Why this matters. Sickle-cell was the first molecular disease – the first time a single-amino-acid change was traced from DNA all the way to clinical pathology. It set the template for "one gene, one mutation, one disease" thinking.

Point mutation = single-base-pair change in DNA. Example: sickle-cell anaemia, GAG → GTG (Glu → Val) at codon 6 of β-globin, causing HbS polymerisation and red-cell sickling.

Strategic angle. A one-name answer is half a mark short. Two names + the year + Morgan's confirmation gives full marks.

1. Proposers. Walter Sutton and Theodor Boveri, independently, in 1902.
2. Insight. Mendel's "factors" must reside on chromosomes because chromosomes behave during meiosis exactly like Mendel's factors behave during gamete formation: paired in diploids, segregating to gametes, and assorting independently across pairs.
3. Experimental backing. Morgan's Drosophila work (linkage, recombination, sex linkage) supplied the experimental confirmation a decade later.
4. Why both names matter. Sutton emphasised the parallel between meiosis and Mendelian segregation; Boveri emphasised the necessity of a complete chromosome set for normal development (sea-urchin work). Together they made the case airtight; the proposal is fairly called the Sutton–Boveri chromosomal theory of inheritance.

Why this matters.
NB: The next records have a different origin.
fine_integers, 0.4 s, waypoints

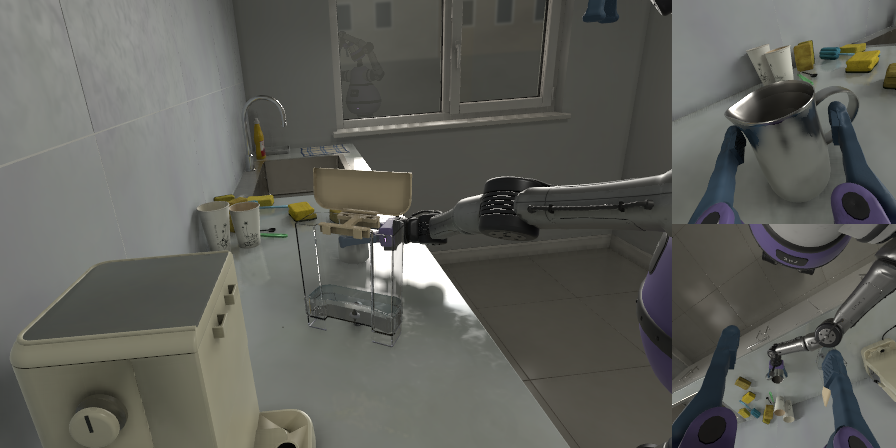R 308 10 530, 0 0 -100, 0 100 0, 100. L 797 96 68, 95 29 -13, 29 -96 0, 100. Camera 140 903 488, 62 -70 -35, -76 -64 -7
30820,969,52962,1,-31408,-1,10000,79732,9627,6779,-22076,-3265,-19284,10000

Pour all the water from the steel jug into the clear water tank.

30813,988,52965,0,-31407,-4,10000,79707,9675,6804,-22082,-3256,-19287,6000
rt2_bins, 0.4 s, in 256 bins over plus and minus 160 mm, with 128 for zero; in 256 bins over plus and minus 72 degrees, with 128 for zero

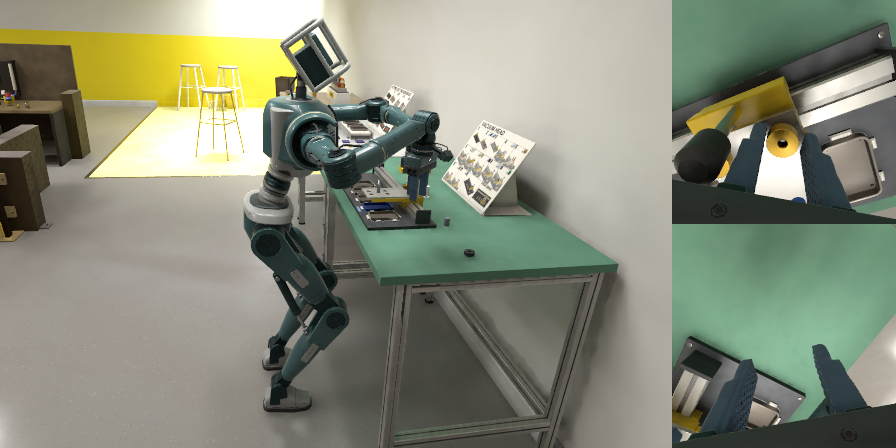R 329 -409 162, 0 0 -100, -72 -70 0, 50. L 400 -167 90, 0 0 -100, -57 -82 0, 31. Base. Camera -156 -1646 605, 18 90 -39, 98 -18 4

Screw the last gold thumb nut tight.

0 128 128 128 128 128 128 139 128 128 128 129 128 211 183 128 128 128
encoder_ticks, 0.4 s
This theory bridged the gap between classical genetics (counting offspring ratios) and cytology (looking at chromosomes under a microscope). Once chromosomes carried genes, genetics had a physical substrate – and the road to DNA, half a century later, was open.
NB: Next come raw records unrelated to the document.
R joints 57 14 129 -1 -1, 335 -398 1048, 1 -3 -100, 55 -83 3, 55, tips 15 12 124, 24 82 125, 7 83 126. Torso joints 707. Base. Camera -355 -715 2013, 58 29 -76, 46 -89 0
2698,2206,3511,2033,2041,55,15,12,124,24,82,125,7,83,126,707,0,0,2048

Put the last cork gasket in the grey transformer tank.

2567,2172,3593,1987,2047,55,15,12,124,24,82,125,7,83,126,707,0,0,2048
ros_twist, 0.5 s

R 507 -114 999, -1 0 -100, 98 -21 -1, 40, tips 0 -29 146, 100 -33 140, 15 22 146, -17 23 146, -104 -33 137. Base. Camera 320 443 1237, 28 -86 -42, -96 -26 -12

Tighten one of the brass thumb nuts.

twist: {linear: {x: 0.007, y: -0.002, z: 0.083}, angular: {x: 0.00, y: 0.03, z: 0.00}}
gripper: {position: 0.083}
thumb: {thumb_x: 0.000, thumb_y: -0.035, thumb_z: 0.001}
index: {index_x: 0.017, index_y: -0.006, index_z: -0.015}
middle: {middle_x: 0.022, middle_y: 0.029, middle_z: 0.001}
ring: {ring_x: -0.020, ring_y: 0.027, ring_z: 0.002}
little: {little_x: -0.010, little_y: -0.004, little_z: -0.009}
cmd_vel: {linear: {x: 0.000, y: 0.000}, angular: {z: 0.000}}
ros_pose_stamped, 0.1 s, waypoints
Walter Sutton and Theodor Boveri (1902); experimentally confirmed by T.H. Morgan via his Drosophila studies on linkage and sex-linked inheritance.

Strategic angle. Two clean autosomal examples, each with a crisp molecular cause and a clinical phenotype paragraph. Don't pad with extras – quality of two beats a poorly-described five.

1. Example 1 – Sickle-cell anaemia.
   • Inheritance: autosomal recessive (chromosome 11).
   • Molecular lesion: GAG → GTG point mutation at codon 6 of β-globin; Glu → Val.
   • Pathophysiology: HbS polymerises under low O₂; red cells deform into rigid sickles; cells lyse and block capillaries.
   • Symptoms: chronic anaemia, vaso-occlusive pain crises, infections, organ damage, stunted growth.
2. Example 2 – Phenylketonuria.
   • Inheritance: autosomal recessive (chromosome 12).
   • Molecular lesion: deficient/absent phenylalanine hydroxylase; phenylalanine cannot be converted to tyrosine.
   • Pathophysiology: phenylalanine and its toxic derivatives (phenylpyruvate) accumulate in blood and brain.
   • Symptoms: progressive intellectual disability in untreated infants, reduced pigmentation, musty urine odour, seizures.
   • Management: low-phenylalanine diet from birth prevents symptoms – a rare example of a managed inborn error of metabolism.

Why this matters. Both examples illustrate how a single gene defect on an autosome produces a definite disease pattern that is independent of the patient's sex, and both have well-defined molecular mechanisms – a far cry from the symptomatic guesswork of pre-genetic medicine.

Sickle-cell anaemia (autosomal recessive: HbS polymerisation, sickled red cells, anaemia, pain crises); phenylketonuria (autosomal recessive: phenylalanine hydroxylase deficiency, intellectual disability, musty urine, light pigmentation, treatable by diet).